Время милосердия

22
18
20
22
24
26
28
30

– У тебя есть любимый предмет?

– Вообще-то нет. Мне ни одни не нравился. Я ненавижу школу.

Учителя это подтверждали. Они были единодушны во мнении, что Дрю безразличен к учебе, с трудом дотягивает до удовлетворительных оценок, имеет мало друзей, нелюдим, в школе ему некомфортно.

Первое впечатление Карлы походило на то, что ей описывал Джейк. Этому пареньку трудно было дать шестнадцать лет, скорее тринадцать. Субтильный, тощий, с давно не стриженной копной светлых волос. Неуклюжий, робкий, не смотрит в глаза. Не верилось, что он совершил такое ужасное преступление.

– Что ж, – сказала Карла, – многие ребята ненавидят школу. Но без образования нельзя. Давай договоримся, что у нас с тобой не школа. Назовем это частным наставничеством. Я хочу уделять каждому предмету по полчаса и давать тебе домашние задания.

– «Домашнее задание» звучит по-школьному, – усмехнулся Дрю. Все трое рассмеялись. Джейк усмотрел в этом крохотный прорыв, первую попытку своего клиента пошутить.

– Наверное. С чего бы ты желал начать?

Он пожал плечами:

– Мне безразлично, вы – учитель.

– Тогда начнем с математики.

Дрю нахмурился, Джейк пробормотал:

– Я тоже в ней не силен.

Карла вынула из сумки тетрадь и положила на стол. Достав из нее листок, она сказала:

– Тут десять базовых примеров, хочу, чтобы ты их решил. – Карла дала Дрю карандаш. Это были простейшие примеры на сложение, любой пятиклассник решил бы их в считанные минуты.

Чтобы снизить давление на парня, Джейк достал из портфеля папку и углубился в чтение какой-то юридической казуистики. Карла стала листать учебник истории. Дрю приступил к решению примеров, не выказывая никакого рвения.

Учился он, мягко говоря, неровно. Парень уже успел поменять не менее семи школ в разных округах и штатах. Дважды его отчисляли, несколько раз переводили. Он пожил в трех приемных семьях, в одном сиротском приюте, в двух семьях родственников, в арендованном трейлере, четыре месяца провел в колонии для несовершеннолетних (за кражу велосипедов), вкусил бездомной жизни, в которой не было места школе. Самым стабильным периодом было время от одиннадцати до тринадцати лет, когда его мать отбывала тюремный срок, а их с Кирой отправили в баптистский приют в Арканзасе, где было хорошо и безопасно. После досрочного освобождения Джози забрала детей, и семья продолжила скитаться.

С письменного согласия матери Порсия прилежно изучила оценки Дрю и Киры, составив две короткие и печальные биографические справки.

Джейк, изображавший вдумчивое чтение, на самом деле размышлял о том, какой значительный путь проделал его клиент за истекшие одиннадцать недель. На их первых встречах Дрю пребывал в ступоре, потом стал цедить хотя бы какие-то слова, провел две недели в Уитфилде, вынужденно смирился с безотрадным сидением в одиночке и теперь уже мог поддерживать подобие беседы и даже спрашивал о своем будущем.

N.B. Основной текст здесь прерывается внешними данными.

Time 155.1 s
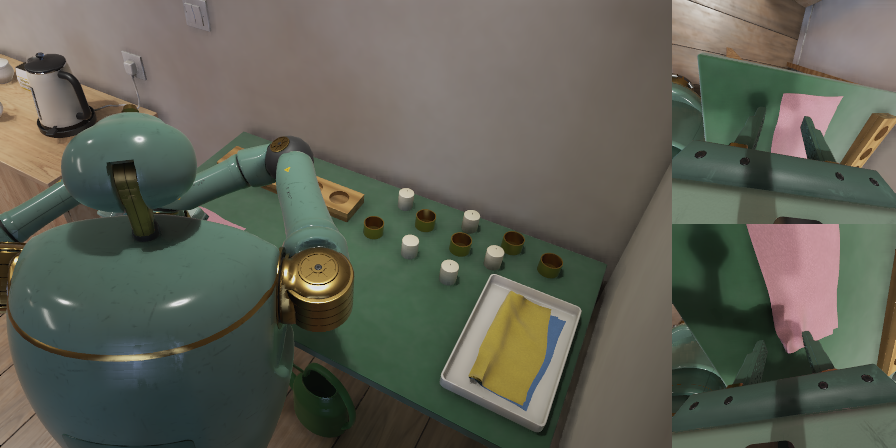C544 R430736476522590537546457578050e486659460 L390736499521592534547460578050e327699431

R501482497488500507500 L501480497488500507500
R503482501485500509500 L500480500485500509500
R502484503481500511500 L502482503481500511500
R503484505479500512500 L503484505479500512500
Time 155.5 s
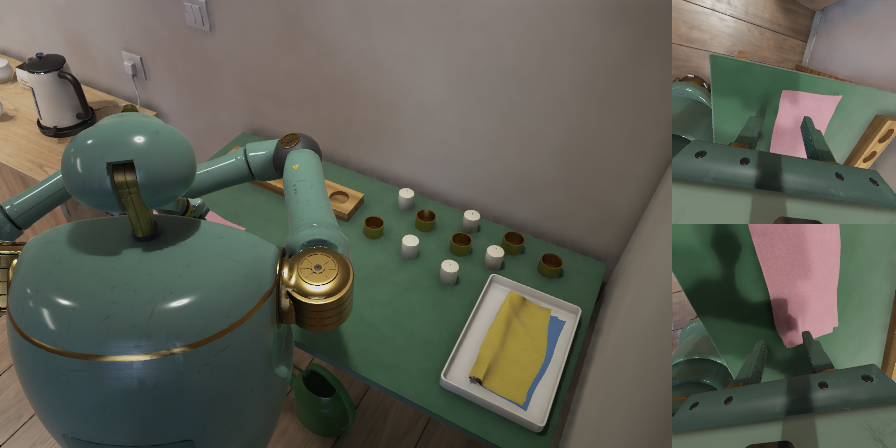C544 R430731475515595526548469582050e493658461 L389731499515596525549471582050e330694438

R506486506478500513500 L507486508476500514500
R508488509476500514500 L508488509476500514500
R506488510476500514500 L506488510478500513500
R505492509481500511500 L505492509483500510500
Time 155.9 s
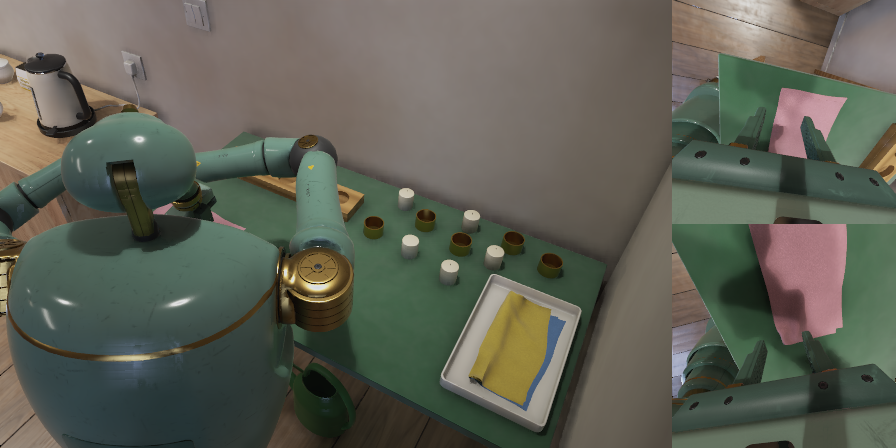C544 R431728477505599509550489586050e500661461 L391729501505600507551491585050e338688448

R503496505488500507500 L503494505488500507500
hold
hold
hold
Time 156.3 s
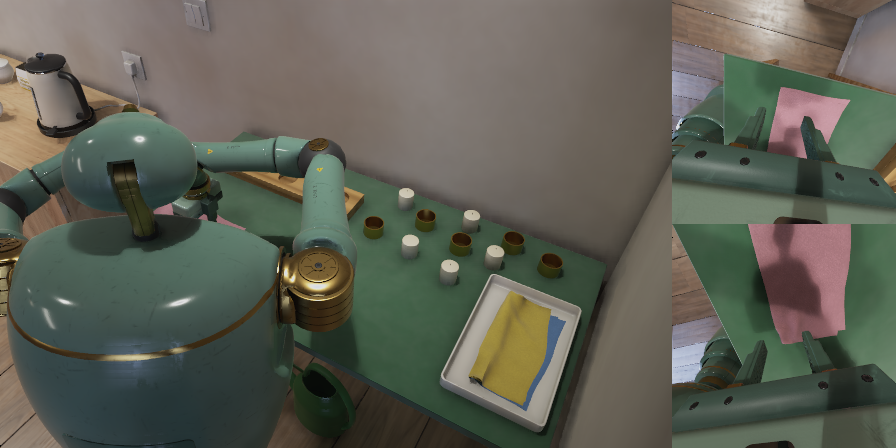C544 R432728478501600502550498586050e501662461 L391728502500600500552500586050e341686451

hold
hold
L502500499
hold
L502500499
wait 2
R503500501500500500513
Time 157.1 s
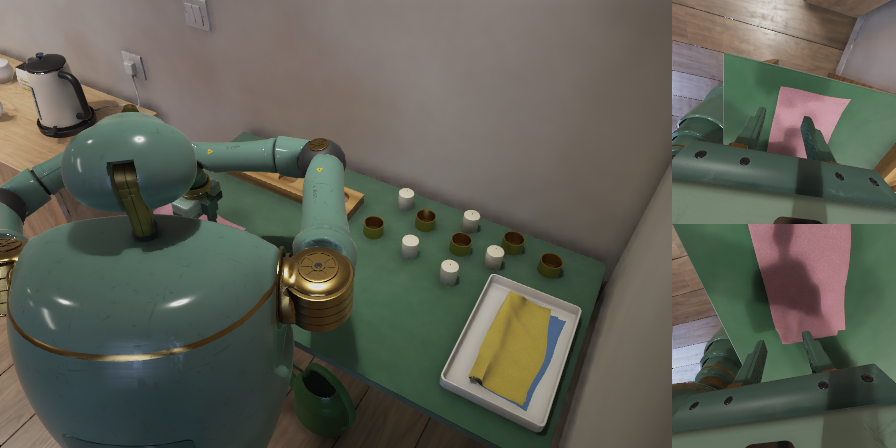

Почти не приходилось сомневаться, что ему помогают антидепрессанты. А также и доброе отношение Зака, одного из надзирателей, иногда уделявшего ему внимание. Зак носил парню шоколадные пирожные, которые пекла его жена, и комиксы; он дал Дрю колоду карт и научил играть в кункен, в покер и в очко. В часы затишья Зак заглядывал к Дрю и играл с ним партию-другую. Он был противником одиночного заключения.

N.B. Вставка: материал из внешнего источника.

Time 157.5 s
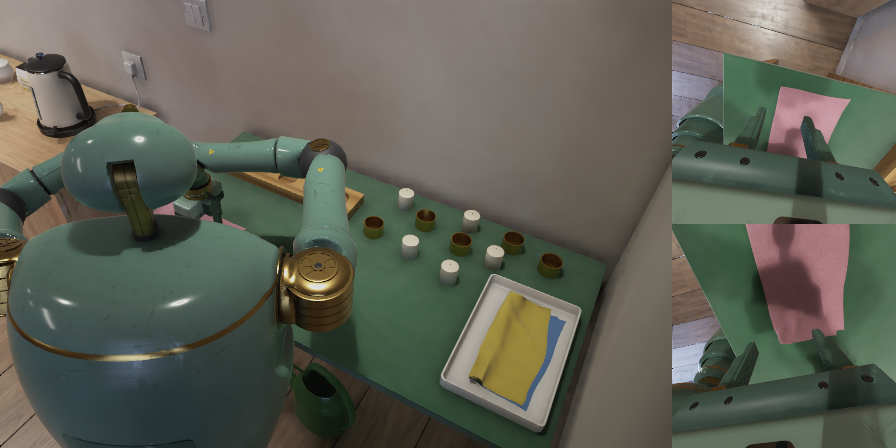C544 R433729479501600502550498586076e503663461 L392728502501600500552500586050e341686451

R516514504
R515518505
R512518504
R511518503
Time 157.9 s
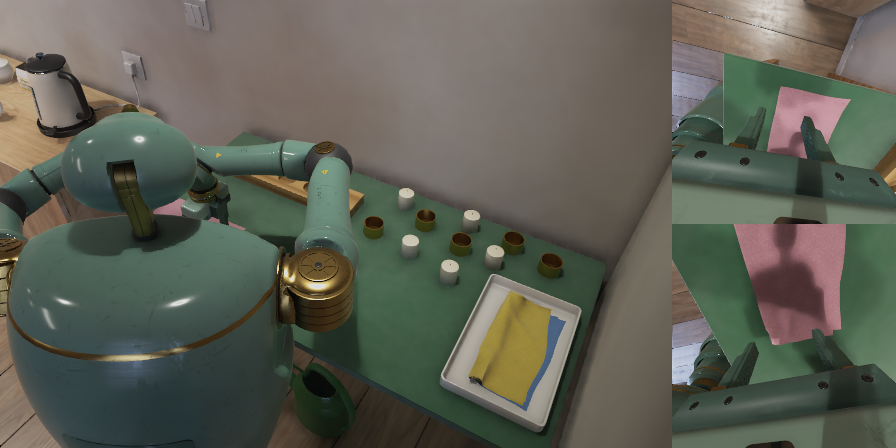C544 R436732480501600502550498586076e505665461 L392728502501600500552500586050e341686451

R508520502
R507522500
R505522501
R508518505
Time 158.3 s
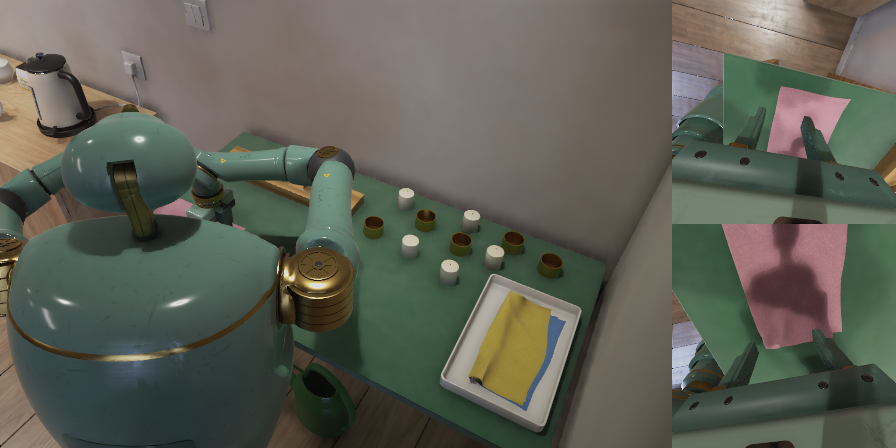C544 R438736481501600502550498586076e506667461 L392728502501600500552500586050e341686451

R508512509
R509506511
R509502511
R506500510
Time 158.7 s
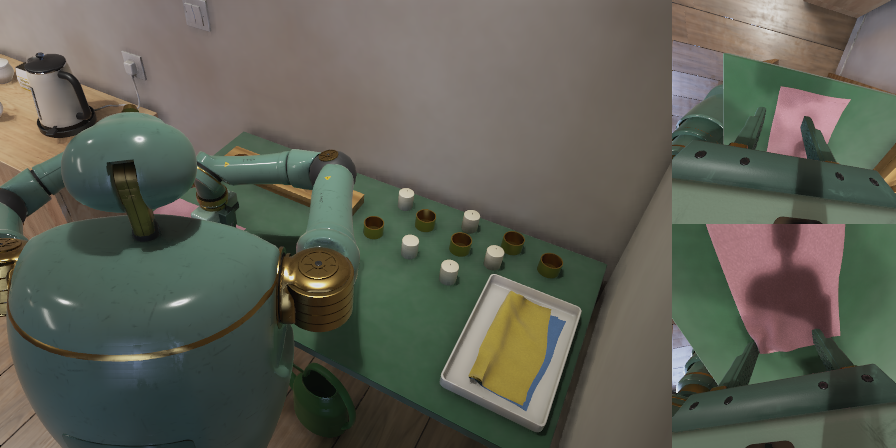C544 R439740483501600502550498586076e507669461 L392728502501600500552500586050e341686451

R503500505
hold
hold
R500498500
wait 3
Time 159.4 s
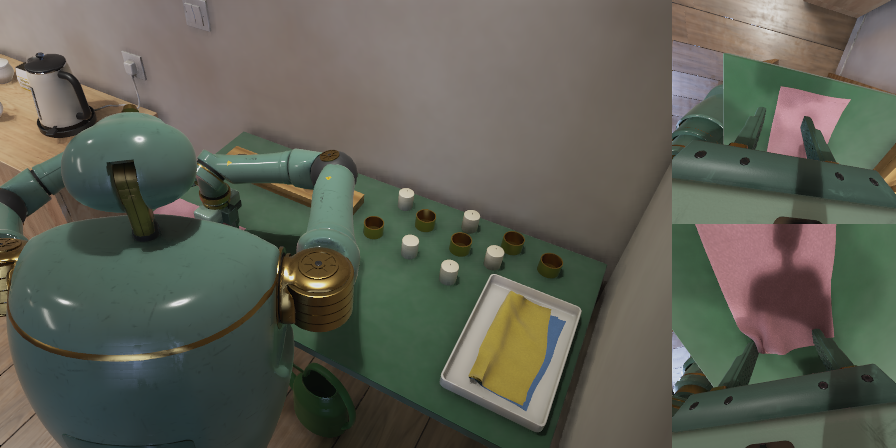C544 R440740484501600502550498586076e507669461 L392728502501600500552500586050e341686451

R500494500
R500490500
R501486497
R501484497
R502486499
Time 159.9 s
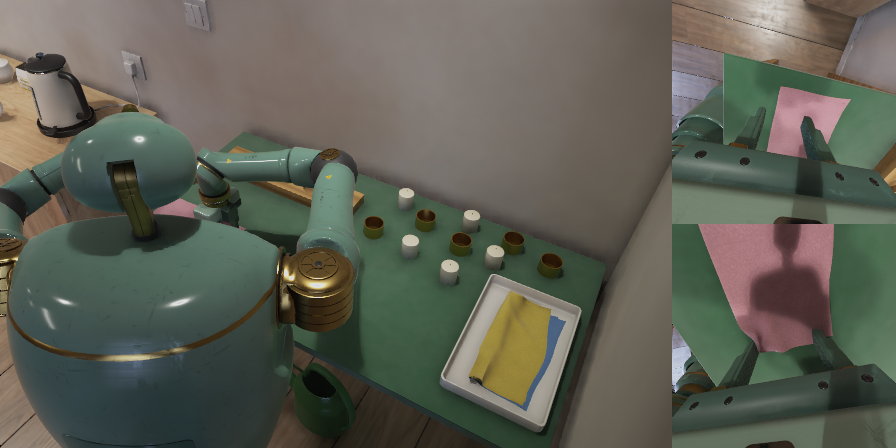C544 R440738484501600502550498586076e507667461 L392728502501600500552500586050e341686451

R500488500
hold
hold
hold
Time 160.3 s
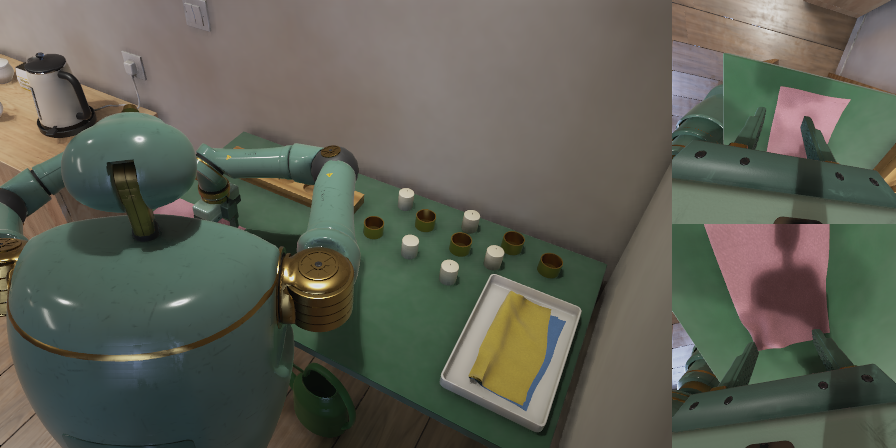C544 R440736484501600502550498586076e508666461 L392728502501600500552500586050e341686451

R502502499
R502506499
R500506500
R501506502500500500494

Джейк заглядывал к Дрю почти ежедневно. Они часто играли в карты и говорили о погоде, девчонках, друзьях, детских играх. О чем угодно, кроме убийства и суда.

Адвокат до сих пор не был готов задать своему клиенту важнейший вопрос: «Ты знал, что Кофер насиловал Киру?» Не мог, поскольку не был готов к ответу. Если да, то появлялся мотив мести, а месть означала, что Дрю действовал с расчетом защитить сестру. А расчет был равен преднамеренности, из чего вытекал смертный приговор.